New operators for multi‐objective clonal selection algorithms

The purpose of this paper is to present a new multi‐objective clonal selection algorithm (MCSA) for the solution of electromagnetic optimization problems.

The method performs the somatic hypermutation step using different probability distributions, balancing the local search in the algorithm. Furthermore, it includes a receptor editing operator that implicitly realizes a dynamic search over the landscape.
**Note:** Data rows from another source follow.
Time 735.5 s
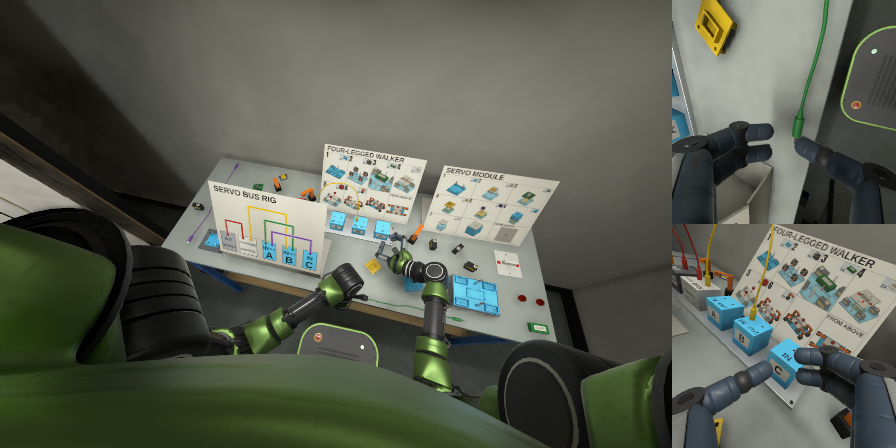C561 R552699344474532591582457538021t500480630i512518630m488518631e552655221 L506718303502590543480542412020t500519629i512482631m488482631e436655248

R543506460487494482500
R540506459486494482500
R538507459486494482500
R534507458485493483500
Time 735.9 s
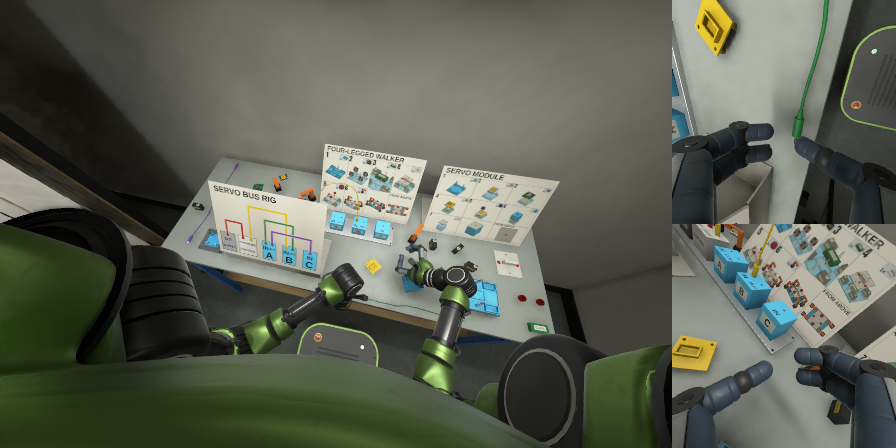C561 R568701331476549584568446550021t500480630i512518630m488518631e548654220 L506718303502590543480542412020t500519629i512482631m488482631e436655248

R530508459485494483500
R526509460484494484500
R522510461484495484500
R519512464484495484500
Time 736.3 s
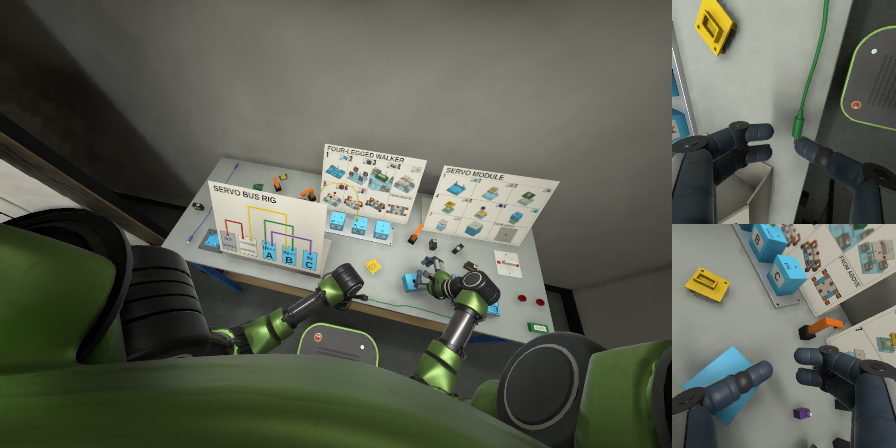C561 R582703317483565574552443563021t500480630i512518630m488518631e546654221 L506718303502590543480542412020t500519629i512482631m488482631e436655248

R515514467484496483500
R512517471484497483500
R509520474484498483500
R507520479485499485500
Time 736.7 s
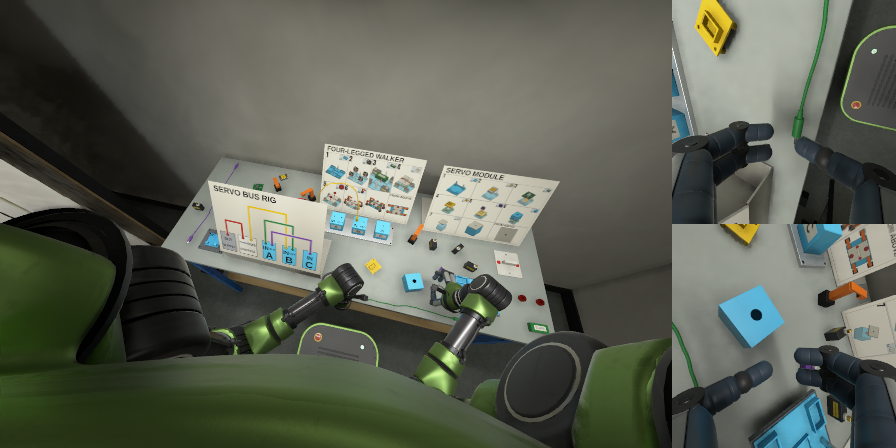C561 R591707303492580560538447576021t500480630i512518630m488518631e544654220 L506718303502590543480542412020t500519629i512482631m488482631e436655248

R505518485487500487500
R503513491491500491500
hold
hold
In order to illustrate the efficiency of MCSA, its performance is compared with the nondominated sorting genetic algorithm II (NSGA‐II) in some analytical problems and in the well‐known TEAM benchmark Problem 22. Three performance evaluation techniques are used in the comparison, and the effect of each operator of the MCSA in its accomplishment is estimated.

In the analytical problems, the MCSA enhanced both the extension and uniformity in its solutions, providing better Pareto‐optimal sets than the NSGA‐II. In the Problem 22, the MCSA also outperformed the NSGA‐II. The MCSA was not dominated by the NSGA‐II in the three variables case and clearly presented a better convergence speed in the eight variables problem.

This paper could be useful for researchers who deal with multi‐objective optimization problems involving high‐computational cost.

The new operators incorporated in the MCSA improved both the extension, uniformity and the convergence speed of the solutions, in terms of the number of function evaluations, representing a robust tool for real‐world optimization problems.